A very BRAVE birthday party - Part 1: Bows


I don't know about you, but I ADORED the movie Brave.  Not sure if it's the celtic thing, or the mother-daughter thing, or the nature thing, but the whole film just resonated with me.  So I was thrilled when Chloe chose Merida as her princess to emulate for her 7th birthday.

Immediately my mind whirred with big, BIG plans!  As usual, barely a fraction of those plans made it to fruition.  I dream on the scale of Disneyland-- I live on the scale of reality.  Reminding myself that even if I don't have 10 ft tall clan banners lining the walkway to my house as guests arrive, we can still have a grand time together keeps me focused on what matters. ;)

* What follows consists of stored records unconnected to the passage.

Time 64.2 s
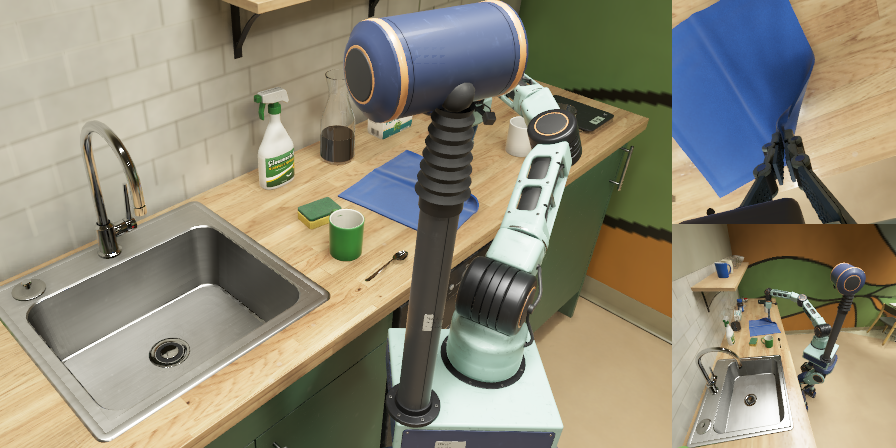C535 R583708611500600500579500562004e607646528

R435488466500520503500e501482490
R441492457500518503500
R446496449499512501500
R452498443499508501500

This series of posts includes everything I did (if not everything in my imagination) for a fun Brave themed birthday party.  Including:
*PVC Bow construction

An absolute necessity for a proper Brave party are bows & arrows - making this a BRAVE party on more than one level.  What kind of COURAGEOUS(insane) person plans a child's party with projectiles?! And on a budget, to boot.  I didn't want cheap dollar store bows that break in moments - I wanted bows that really work!  I was so excited when I found this tutorial and this one too on how to make bows out of PVC.  However, as I did modify and made some changes of my own, including clarifying some issues I found missing in other tuts, I'm going to outline my process:

We wanted our bows to look more wood-like and less PVC-like, so we went with brown and opted to wrap the bow in duct tape rather than paint it.  Why?  Well, I got very excited about the tutorials, ran to the hardware store, got my supplies, came home and was looking online for more measurement details when I ran across several warnings that PVC shatters under pressure and should not be used to make bows. Now, granted, this was talking about 8 ft bows that were being used to hunt elk, not little kid bows that wouldn't have nearly the poundage of pressure applied, but it still scared me.  PVC slivers are crazy scary!  After some more research though, multiple recommendations of wrapping the bow in duct tape re-established safety precautions and we were back in business - if the bow splinters at all, the tape holds the splinters in until it can be disposed of instead of going into the operator's hand.
Supplies needed:
1/2" PVC (comes in 10 ft lengths - I got 3 bows per length)
Foam pipe insulation (comes in 6 ft lengths)
Nylon chord
Duct tape
Electrical tape (optional)
Step 1: Measure PVC to desired length.  I was able to get 2 longer and 1 shorter bow (older and younger kids) out of each PVC length.  *Note, I made shorter bows for younger kids (5 and younger) but the older kids told me that actually the shorter bows were more powerful and accurate.  I'm not sure how right they are about that, but it was a unanimous opinion.
Step 2: Cut PVC to length.  I've been told you can get this done at Home Depot when you buy the PVC, but I enjoy using power tools, so I did it myself.  Remember to use safety goggles!  This stuff flies everywhere!
Step 3: Wrapping at a diagonal, cover the entire length of the PVC in duct tape.  The options for fantastically wild colors here are endless, but we wanted ours to be BRAVE-like, so woodish brown is what we chose.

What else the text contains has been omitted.